Tuesday, May 28, 2013

How I got through Chag Shavuot

And now, for the post (I hope!) you've all been waiting for!

Let's talk about my chag! If you've been following along, you will know that over chag, I participated in the PCOS Diva jumpstart week. I have to admit I was skeptical. I assumed all I would gain would be some supplements I could take and some new recipes to add to my list of things I could eat.

As I started the week that Monday, I often felt like it couldn't work. I thought I was eating too much (which I was, but only a bit so I scaled back a tad) and would probably not lose weight. Not only did I lose a little weight, but I gained a whole new perspective. The focus of the week was not just on food, but on the whole body experience. By the end of the week I had lost a bit of weight (I didn't follow the food plan 100% because of kashrut, kiddush, and hamotzi) and even though I could not participate in everything as much as I would have liked (again, because it was chag and I couldn't go online) I really felt a change. I was calmer, more collected.

For instance, over chag we had a potluck at our house. I made challah. I prepared a double recipe but only put in one recipe's worth of yeast! Yikes! Then, I was baking something on chag for the potluck with my oven set to shabbat mode. I had (or so I thought) set my oven down to 175 degrees F before chag. So when I raised the temp to 350, it was actually over 500! It burnt what I was making and I did not have time to make another. Usually, this would trigger an emotional melt down. I would put up a calm face for the guests, but be miserable and a mess. I was calm and collected for real! That gave me such a boost, I felt even better about myself for taking everything in stride. It is such a good feeling to feel in control.

After reflecting from the week and trying to ingrain all the lessons learned, I realized that there are several aspects of my life I need to work on. One glaring one is my career. It is not fulfilling and there is almost no potential for me in my current job. Then I realized, it is staring me in the face! I have always had a passion for health and helping people. I had decided during college not to go into medical school. As I learn and research more about my health and the health of my family, I know the health field is where I need to go. So, I have decided to go to school to become a certified health coach! I know that the orthodox community is a community of bright, educated people. But sifting through everything and finding the time to plan and make good decisions is so challenging. Kiddush is so temping, and often lacking in healthy choices for nosh and drink (no water?? or even juice! why??). Chag is so crazy that often you have to whip together what is easy. I want to help you and your families live healthier, whole, and more fulfilling lives. I could not imagine a career more fulfilling for me.
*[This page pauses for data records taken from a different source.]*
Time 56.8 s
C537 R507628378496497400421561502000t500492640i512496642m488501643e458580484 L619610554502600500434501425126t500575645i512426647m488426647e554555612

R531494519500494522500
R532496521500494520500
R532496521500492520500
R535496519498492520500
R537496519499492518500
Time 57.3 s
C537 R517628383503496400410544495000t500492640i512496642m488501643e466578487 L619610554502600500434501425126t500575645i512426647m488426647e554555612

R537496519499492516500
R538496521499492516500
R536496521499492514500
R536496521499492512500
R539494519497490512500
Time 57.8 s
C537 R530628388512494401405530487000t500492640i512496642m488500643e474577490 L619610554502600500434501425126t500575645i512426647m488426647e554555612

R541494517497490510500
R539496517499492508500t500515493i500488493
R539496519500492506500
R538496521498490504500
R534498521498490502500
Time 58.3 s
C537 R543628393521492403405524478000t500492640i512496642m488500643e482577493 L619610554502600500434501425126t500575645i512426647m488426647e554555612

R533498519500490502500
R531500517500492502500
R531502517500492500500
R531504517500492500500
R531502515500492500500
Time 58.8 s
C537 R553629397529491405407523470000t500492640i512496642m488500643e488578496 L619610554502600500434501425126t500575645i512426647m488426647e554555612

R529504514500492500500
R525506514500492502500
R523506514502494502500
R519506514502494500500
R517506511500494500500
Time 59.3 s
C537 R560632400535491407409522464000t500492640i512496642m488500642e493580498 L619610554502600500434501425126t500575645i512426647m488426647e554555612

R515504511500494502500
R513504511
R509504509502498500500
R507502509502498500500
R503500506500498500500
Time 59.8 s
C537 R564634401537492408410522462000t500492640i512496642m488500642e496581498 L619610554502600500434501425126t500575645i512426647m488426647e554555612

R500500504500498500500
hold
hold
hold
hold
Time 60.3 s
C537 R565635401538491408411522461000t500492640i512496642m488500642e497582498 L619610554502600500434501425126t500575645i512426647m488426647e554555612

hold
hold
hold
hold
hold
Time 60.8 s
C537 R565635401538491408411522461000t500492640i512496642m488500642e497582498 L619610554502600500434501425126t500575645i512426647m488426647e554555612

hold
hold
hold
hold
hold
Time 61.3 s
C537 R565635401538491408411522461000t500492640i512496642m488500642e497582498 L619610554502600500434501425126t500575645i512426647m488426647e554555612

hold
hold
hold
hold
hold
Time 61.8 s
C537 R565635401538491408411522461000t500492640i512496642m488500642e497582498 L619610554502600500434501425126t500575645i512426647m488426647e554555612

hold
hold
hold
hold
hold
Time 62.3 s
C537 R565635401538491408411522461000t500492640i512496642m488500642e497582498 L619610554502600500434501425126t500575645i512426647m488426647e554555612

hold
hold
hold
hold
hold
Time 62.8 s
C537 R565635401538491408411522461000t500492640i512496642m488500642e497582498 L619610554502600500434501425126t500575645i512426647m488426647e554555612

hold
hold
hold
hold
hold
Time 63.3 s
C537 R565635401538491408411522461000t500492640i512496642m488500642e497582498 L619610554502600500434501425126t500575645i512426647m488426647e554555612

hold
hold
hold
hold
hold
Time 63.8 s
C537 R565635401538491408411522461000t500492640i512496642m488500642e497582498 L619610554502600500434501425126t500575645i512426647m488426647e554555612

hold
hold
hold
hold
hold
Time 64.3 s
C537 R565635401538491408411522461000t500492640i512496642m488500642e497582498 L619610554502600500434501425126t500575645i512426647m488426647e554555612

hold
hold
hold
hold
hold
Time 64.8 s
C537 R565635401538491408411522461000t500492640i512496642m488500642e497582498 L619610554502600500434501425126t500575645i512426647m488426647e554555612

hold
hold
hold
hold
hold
By February, I will have certification to begin seeing clients at an introductory low rate. I will take on a limited number of clients as I transition from my current job, and build my practice from there. I hope to reach orthodox Jews throughout the globe and create a ripple effect in their communities to create a healthier, happier family unit.

I am excited and so relieved to have made this life choice. As expected, some family members were very supportive, others were skeptical, and still others I haven't really told yet... wish me luck in my new adventure!